Flicky's voice is reminiscent of Huey Lewis, had Huey Lewis shared Frank Sinatra's propensity for Jack Daniels and filter-less Camels. The music fuses classic elements of rock, blues, funk and reggae, with an inclination towards jam-band noodling that is accomplished with ease by Flicky's backing band, the Groove Patrol (comprising members from local outfits Localized Tenderness and Jupiter Effect, among others).

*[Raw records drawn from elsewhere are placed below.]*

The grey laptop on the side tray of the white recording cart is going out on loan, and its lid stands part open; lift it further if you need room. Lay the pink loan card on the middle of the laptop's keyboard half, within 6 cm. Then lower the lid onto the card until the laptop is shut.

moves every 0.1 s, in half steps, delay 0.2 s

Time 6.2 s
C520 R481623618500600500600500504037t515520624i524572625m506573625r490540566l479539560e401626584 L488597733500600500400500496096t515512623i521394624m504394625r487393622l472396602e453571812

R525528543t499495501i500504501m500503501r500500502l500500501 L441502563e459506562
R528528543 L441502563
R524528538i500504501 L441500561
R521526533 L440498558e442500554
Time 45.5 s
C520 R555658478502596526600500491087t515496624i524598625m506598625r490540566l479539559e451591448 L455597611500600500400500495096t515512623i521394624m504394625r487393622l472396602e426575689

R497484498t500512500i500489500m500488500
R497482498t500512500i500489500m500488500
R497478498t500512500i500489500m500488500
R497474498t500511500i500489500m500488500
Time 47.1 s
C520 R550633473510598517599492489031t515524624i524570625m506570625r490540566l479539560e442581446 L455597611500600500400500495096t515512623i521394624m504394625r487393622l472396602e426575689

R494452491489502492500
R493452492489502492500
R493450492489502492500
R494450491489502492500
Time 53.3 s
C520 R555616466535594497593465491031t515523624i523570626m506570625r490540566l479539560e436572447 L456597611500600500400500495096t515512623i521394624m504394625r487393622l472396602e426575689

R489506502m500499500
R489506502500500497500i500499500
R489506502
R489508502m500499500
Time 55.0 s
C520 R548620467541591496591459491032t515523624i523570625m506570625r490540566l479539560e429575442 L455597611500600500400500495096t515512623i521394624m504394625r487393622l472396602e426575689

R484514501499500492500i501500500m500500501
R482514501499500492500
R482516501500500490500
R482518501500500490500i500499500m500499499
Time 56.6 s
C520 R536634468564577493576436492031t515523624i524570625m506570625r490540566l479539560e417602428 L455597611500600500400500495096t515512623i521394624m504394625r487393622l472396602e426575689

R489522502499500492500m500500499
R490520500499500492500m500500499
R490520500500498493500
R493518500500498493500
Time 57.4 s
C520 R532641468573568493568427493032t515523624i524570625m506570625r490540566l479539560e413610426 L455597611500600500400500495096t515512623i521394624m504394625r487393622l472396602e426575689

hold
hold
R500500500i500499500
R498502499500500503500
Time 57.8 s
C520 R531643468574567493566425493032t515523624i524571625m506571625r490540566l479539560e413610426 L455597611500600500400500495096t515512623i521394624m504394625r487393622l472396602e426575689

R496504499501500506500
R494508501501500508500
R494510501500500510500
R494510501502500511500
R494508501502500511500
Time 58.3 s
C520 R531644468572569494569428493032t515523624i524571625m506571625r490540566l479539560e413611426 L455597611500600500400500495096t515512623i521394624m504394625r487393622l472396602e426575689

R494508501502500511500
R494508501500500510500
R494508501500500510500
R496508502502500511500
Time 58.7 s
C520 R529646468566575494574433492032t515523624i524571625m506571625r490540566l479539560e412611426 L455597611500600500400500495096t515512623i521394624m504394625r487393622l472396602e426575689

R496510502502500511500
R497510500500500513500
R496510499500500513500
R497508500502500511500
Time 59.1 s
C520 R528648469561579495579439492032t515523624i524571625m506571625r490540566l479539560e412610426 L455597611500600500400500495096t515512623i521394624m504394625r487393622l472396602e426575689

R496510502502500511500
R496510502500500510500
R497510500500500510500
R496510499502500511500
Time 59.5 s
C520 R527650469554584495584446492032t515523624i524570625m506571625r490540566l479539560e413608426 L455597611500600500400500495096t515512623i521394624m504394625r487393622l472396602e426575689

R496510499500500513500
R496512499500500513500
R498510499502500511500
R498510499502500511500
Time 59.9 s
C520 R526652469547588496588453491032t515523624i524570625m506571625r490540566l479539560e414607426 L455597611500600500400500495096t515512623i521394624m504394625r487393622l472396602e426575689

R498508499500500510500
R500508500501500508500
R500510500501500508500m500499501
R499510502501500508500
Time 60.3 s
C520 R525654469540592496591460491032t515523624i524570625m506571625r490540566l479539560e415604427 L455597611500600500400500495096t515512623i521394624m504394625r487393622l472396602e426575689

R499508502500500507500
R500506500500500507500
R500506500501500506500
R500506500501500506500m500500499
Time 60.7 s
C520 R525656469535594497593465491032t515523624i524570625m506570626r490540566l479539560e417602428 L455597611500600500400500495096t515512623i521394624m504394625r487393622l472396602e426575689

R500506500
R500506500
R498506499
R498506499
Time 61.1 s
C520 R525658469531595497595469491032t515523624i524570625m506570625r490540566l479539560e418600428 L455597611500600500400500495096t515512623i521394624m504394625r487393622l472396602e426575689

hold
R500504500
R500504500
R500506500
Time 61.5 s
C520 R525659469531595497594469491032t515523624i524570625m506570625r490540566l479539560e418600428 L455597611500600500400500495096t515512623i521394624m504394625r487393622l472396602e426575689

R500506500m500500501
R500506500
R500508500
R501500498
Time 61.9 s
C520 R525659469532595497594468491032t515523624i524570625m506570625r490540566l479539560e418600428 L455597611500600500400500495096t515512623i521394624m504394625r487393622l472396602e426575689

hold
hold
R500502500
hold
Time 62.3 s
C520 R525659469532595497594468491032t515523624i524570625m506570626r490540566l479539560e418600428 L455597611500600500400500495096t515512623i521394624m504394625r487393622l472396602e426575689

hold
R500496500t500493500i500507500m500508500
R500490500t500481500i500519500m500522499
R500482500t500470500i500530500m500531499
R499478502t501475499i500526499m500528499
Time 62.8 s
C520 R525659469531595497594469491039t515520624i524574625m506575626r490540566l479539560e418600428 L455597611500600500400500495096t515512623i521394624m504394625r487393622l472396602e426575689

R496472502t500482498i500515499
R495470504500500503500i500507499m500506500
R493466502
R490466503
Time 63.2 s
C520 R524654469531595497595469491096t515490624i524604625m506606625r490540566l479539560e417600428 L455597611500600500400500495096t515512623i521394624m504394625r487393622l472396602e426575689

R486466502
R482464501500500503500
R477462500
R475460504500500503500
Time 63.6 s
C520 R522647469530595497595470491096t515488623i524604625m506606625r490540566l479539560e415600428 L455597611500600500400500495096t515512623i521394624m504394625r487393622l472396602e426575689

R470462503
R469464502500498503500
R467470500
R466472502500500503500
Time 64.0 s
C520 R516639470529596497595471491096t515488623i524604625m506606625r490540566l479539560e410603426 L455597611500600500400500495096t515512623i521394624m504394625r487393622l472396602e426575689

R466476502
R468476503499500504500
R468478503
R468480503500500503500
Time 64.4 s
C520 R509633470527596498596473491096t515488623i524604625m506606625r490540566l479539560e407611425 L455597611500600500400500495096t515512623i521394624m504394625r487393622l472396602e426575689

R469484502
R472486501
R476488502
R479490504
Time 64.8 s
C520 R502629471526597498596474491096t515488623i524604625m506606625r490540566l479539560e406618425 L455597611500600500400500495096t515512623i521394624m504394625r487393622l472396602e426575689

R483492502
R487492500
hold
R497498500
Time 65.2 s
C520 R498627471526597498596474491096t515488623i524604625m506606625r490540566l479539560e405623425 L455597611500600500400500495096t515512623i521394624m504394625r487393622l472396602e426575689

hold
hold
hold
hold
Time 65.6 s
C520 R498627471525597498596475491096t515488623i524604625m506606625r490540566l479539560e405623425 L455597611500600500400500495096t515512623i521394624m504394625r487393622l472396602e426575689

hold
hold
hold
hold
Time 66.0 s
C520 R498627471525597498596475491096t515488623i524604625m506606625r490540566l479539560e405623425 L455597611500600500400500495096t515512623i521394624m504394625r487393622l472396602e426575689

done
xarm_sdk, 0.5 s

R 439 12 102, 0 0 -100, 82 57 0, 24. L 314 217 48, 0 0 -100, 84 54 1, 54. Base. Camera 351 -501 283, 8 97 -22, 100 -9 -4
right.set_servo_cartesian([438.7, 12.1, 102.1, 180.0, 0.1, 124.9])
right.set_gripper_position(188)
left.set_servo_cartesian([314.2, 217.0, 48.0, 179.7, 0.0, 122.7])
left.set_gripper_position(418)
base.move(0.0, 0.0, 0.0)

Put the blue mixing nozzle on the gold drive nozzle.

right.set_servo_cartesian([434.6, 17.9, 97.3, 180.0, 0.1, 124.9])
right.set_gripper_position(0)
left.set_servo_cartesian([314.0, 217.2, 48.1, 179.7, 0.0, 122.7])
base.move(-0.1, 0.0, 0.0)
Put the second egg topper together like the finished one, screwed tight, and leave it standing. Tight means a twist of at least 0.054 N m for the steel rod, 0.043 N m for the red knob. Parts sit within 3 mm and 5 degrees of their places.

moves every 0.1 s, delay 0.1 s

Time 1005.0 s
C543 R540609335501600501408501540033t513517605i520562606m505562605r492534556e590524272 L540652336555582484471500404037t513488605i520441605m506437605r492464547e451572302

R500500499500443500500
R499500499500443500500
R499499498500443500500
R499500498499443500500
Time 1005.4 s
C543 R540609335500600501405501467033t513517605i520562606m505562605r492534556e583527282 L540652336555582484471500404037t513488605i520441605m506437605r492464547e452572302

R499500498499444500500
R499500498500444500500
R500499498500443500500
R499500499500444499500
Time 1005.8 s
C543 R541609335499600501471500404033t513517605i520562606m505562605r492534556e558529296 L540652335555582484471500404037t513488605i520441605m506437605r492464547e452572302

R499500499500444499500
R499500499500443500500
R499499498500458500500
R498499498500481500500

Standout tracks include the reggae-tinged "Evel Knievel" and "Let It Ride," which reeks of drop-top Caddy adventures through the desert a la Hunter S. Thompson.
-- DARCY CAPUTO
DOWNLOAD: "Let It Ride"
You read that right: the Who has a new record out. That is, Roger Daltrey and Pete Townshend, the only surviving members, have a new record out -- their first in 24 years. Unlike the Rolling Stones' ongoing output of dubious quality, this one actually intrigued me. While the Beatles were pure pop, and the Stones were pure pomposity, the Who were always something different -- an art band that could rock. Cool.
Unfortunately, Endless Wire is a pretentious mess. Despite some Who's Next sounds, they lost me in the second half of the record -- a mini-rock opera with two-minute songs. It's Tommy for the ADD generation, and none of it makes a lick of sense. Coming from the band that made Quadrophenia, one of the greatest records ever, this is a travesty.
-- TED S. McGREGOR JR.
DOWNLOAD: "God Speaks of Marty Robbins"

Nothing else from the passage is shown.